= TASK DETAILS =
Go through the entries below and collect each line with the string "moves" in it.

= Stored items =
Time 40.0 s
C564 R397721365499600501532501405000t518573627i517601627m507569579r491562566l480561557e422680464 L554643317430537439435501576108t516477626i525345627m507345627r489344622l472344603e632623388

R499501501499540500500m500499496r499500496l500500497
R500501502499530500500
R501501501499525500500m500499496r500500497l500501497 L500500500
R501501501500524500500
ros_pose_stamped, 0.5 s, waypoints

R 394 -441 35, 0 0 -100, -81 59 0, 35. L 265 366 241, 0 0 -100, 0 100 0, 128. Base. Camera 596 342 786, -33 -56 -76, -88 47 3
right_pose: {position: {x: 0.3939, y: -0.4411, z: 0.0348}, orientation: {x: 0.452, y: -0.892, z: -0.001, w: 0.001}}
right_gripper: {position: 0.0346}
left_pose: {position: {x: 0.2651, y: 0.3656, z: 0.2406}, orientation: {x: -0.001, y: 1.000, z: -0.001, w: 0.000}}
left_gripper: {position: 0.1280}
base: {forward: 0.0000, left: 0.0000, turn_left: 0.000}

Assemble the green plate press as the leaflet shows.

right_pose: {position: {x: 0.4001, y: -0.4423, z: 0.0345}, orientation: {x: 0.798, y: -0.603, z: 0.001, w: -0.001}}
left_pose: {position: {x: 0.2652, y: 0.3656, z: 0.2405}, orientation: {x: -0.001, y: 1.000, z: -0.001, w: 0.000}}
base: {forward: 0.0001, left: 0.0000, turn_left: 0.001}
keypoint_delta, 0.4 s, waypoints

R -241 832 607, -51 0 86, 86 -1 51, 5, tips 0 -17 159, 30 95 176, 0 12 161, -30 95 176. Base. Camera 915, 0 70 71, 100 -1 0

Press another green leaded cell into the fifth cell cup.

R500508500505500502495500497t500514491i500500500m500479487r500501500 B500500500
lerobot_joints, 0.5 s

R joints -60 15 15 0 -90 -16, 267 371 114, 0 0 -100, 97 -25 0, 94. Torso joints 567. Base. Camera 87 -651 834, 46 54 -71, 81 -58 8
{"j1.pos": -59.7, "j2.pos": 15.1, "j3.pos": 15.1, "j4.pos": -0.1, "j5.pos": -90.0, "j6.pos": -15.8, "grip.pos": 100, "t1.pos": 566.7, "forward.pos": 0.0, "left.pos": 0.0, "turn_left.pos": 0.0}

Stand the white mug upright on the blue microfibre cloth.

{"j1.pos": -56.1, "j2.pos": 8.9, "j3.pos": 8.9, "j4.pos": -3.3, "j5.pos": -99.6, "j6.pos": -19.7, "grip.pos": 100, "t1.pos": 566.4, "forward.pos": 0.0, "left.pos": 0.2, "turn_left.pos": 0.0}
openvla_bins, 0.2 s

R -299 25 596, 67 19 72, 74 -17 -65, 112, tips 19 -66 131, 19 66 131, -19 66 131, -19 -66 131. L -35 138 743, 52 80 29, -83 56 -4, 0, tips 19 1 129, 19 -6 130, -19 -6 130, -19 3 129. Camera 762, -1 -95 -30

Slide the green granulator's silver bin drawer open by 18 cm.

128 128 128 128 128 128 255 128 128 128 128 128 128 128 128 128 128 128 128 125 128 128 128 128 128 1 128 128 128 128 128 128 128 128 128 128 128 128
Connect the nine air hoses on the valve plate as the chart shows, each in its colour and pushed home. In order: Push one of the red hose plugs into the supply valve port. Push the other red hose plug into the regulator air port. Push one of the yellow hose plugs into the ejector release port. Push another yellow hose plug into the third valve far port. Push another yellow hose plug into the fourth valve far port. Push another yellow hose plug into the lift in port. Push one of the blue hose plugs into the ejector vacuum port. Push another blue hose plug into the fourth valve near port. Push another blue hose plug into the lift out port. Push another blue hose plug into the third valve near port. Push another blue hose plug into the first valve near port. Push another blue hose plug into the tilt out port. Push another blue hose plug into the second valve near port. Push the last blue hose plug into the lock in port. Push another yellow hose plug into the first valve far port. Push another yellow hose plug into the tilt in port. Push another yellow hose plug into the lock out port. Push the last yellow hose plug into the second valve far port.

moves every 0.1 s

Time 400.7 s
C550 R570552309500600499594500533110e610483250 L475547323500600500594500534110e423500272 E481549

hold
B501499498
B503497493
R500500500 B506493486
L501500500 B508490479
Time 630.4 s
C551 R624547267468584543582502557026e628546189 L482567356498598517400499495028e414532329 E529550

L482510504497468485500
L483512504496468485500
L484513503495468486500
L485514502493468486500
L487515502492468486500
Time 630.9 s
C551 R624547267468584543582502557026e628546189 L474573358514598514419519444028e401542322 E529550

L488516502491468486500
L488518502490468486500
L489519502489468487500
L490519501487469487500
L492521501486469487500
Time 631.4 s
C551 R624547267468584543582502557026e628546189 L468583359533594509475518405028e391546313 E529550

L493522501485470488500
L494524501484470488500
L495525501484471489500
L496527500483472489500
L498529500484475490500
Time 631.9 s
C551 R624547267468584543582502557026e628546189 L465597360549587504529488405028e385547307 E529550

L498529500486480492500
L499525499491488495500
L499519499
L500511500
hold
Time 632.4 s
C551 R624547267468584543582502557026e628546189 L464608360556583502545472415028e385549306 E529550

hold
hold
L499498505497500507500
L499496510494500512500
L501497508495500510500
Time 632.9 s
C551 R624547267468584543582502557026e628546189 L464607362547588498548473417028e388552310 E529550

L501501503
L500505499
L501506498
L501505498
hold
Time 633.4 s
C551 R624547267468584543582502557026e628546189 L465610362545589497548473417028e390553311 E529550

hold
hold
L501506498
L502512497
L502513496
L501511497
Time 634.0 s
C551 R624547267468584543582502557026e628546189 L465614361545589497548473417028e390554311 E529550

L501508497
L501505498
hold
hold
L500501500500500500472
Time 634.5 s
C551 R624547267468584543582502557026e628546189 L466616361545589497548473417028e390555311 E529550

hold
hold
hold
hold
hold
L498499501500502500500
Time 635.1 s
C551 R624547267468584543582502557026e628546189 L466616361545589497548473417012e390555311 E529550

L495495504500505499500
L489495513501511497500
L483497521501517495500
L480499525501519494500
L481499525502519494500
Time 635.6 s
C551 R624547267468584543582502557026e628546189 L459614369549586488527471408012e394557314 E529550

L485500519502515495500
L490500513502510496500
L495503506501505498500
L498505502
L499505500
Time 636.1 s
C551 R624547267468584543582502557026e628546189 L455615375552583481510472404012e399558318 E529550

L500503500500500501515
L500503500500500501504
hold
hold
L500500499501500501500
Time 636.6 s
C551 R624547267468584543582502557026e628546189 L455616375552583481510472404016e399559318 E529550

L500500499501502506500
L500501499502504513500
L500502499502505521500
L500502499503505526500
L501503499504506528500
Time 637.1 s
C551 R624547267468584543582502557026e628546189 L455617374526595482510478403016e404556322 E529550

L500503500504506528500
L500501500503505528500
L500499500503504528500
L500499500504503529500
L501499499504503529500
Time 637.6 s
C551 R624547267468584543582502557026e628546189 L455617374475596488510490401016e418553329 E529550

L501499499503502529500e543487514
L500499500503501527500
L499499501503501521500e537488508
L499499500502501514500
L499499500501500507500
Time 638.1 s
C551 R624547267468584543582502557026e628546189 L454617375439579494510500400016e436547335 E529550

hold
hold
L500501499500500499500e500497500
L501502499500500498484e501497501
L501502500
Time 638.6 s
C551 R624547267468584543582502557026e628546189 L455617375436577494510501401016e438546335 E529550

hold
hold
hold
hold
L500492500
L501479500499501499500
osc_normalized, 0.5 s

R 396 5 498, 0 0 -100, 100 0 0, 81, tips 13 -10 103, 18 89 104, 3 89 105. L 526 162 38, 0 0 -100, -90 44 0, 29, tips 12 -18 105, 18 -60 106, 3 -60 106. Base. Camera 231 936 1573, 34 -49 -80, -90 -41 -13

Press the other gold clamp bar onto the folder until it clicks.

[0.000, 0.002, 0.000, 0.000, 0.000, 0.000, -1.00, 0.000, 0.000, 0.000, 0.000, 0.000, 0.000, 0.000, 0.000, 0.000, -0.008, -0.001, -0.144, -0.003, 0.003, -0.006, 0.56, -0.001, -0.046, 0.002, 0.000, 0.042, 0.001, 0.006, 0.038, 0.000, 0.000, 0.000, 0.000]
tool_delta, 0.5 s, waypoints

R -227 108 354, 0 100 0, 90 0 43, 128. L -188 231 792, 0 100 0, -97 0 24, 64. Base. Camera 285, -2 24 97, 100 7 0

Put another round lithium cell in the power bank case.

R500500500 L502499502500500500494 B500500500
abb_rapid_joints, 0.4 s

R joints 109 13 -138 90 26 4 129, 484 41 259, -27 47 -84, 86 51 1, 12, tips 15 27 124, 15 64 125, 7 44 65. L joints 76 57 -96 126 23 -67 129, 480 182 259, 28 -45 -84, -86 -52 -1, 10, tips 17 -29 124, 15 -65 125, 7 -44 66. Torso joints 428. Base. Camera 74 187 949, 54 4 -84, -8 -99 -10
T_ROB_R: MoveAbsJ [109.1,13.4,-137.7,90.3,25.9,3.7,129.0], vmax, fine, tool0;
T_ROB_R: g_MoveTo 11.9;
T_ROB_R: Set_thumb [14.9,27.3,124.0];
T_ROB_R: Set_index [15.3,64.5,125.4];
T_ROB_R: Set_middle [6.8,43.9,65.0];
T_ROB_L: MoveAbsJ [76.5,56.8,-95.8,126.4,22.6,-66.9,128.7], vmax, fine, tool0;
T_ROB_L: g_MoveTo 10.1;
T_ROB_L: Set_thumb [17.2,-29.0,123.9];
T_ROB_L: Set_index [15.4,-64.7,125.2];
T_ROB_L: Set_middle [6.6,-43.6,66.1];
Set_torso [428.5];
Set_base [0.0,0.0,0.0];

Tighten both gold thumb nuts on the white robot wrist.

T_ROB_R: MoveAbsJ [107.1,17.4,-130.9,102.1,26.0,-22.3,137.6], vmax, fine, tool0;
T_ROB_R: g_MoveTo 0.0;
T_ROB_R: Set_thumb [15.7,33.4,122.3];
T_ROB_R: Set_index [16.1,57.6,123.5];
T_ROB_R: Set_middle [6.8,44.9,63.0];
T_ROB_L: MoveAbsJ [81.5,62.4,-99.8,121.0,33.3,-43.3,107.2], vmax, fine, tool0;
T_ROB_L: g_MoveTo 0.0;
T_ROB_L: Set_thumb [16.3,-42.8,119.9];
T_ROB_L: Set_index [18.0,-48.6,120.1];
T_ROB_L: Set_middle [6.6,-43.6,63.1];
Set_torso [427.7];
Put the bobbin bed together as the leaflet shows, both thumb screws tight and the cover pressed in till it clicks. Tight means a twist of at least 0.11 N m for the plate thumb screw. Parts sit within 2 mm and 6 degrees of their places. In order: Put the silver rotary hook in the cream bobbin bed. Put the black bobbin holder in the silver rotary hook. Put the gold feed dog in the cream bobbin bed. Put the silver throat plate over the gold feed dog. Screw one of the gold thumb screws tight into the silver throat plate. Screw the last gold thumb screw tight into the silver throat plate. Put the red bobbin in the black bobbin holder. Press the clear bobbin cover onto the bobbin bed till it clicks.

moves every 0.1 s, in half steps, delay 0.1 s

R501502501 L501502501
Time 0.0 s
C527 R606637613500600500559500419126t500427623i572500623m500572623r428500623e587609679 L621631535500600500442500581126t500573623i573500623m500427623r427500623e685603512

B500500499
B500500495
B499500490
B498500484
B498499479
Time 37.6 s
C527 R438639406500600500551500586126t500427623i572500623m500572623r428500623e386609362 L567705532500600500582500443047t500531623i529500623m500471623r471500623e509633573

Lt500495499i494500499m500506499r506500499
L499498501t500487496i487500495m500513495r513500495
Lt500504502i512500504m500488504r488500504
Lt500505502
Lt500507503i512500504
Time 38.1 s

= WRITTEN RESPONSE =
moves every 0.1 s
moves every 0.1 s, in half steps, delay 0.1 s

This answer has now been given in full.